Suppose $f$ is analytic so that we can give it a Taylor series that works everywhere such that $f(x) = \sum a_n x^n$, and then let us let this be bounded too. To show that the expectations are the same consider taking the expectation of $U_t$ \begin{equation} \mathbb{E}(U_t) = \mathbb{E}\left(\int_0^t f(W_s) \,\mathrm{d}s\right)\\ \end{equation} as $f$ if bounded we can use Fubini's theorem to move the expectation inside the integral, giving \begin{align} \mathbb{E}(U_t) & = \int_0^t \mathbb{E}\left(f(W_s)\right) \,\mathrm{d}s\\ & = \int_0^t \sum_n a_n \mathbb{E}\left(W_s^n\right) \,\mathrm{d}s \\ & = \int_0^t \sum_n a_n s^{n/2} M_n \,\mathrm{d}s \end{align} where $M_n$ denotes the $n$-th moment of a standard Gaussian distribution. Identically we could do this for the expectation of $V_t$ and see that the two are equal, and hence that $U_t$ has the same expectation of $V_t$.
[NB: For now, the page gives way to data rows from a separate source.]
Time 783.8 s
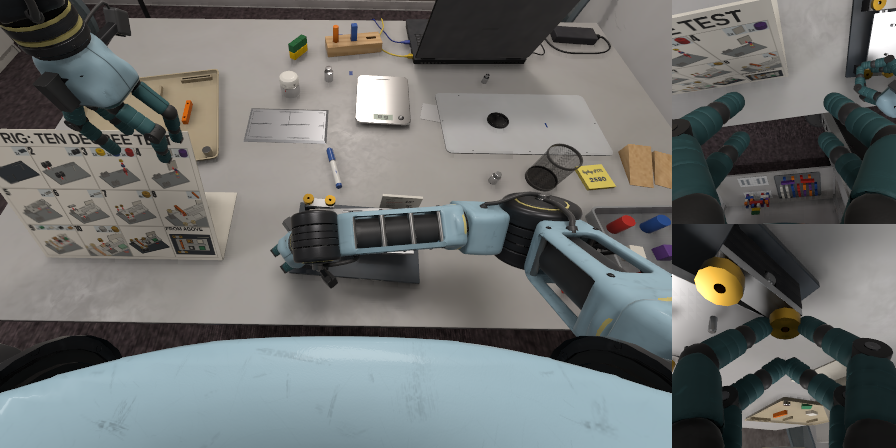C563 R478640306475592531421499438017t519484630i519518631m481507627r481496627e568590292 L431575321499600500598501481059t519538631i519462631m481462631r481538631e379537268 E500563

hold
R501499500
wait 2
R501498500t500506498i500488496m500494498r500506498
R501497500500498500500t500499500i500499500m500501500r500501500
The variances are not equal

For the variance of $U_t$ we need to evaluate the expected value of \begin{align} U_t^2 = \left(\int_0^t f(W_s) \,\mathrm{d}s \right)^2 &= \int_0^t \int_0^t f(W_s) f(W_u) \,\mathrm{d}u \,\mathrm{d}s \\ &= 2 \int_0^t \int_0^s f(W_s) f(W_u) \,\mathrm{d}u \,\mathrm{d}s. \end{align}

Taking the expectation and putting this inside the integral again gives \begin{equation} \mathbb{E}\left(U_t^2\right) = 2 \int_0^t \int_0^s \sum_{n, m, k} a_n a_m \binom{n}{k} \mathbb{E}(W_s^n W_u^m) \,\mathrm{d}u \,\mathrm{d}s. \end{equation} Within the integrand $u \leq s$ and so expand $W_s = W_u + (W_s - W_u)$ where as $W$ is a Weiner process the increment $W_s - W_u$ is independent to the value of $W_u$ and has variance $s - u$. This then simplifies to give \begin{equation} \mathbb{E}\left(U_t^2\right) = 2 \int_0^t \int_0^s \sum_{n, m, k} a_n a_m \binom{n}{k} u^{\frac{n + m}{2}}(s - u)^{\frac{n-k}{2}}M_{n+m}M_{n-k} \,\mathrm{d}u \,\mathrm{d}s. \end{equation}

An identical process can be applied for $V_t$ but instead of expanding $W_s$ we just use $X_t = \sqrt{t}Z$ and obtain \begin{equation} \mathbb{E}\left(V_t^2\right) = 2 \int_0^t \int_0^s \sum_{n, m, k} a_n a_m \binom{n}{k} s^{\frac{n}{2}}u^{\frac{m}{2}}M_{n+m} \,\mathrm{d}u \,\mathrm{d}s. \end{equation}

The second expression is more easily integrated out than the first, but both are doable and I think they evaluate to different quantities.

A numeric demonstration

Take $f \equiv \sin$ and you can simulate this, as the example python code does, the key result is then:

Variable = U,   Mean = 0.00206326180593 +/- 0.00228420660865,   Standard deviation = 0.228420660865 
Variable = V,   Mean = -0.0177668651186 +/- 0.0380135632954,    Standard deviation = 3.80135632954 

We see this confirms that the means are the same but variances differ.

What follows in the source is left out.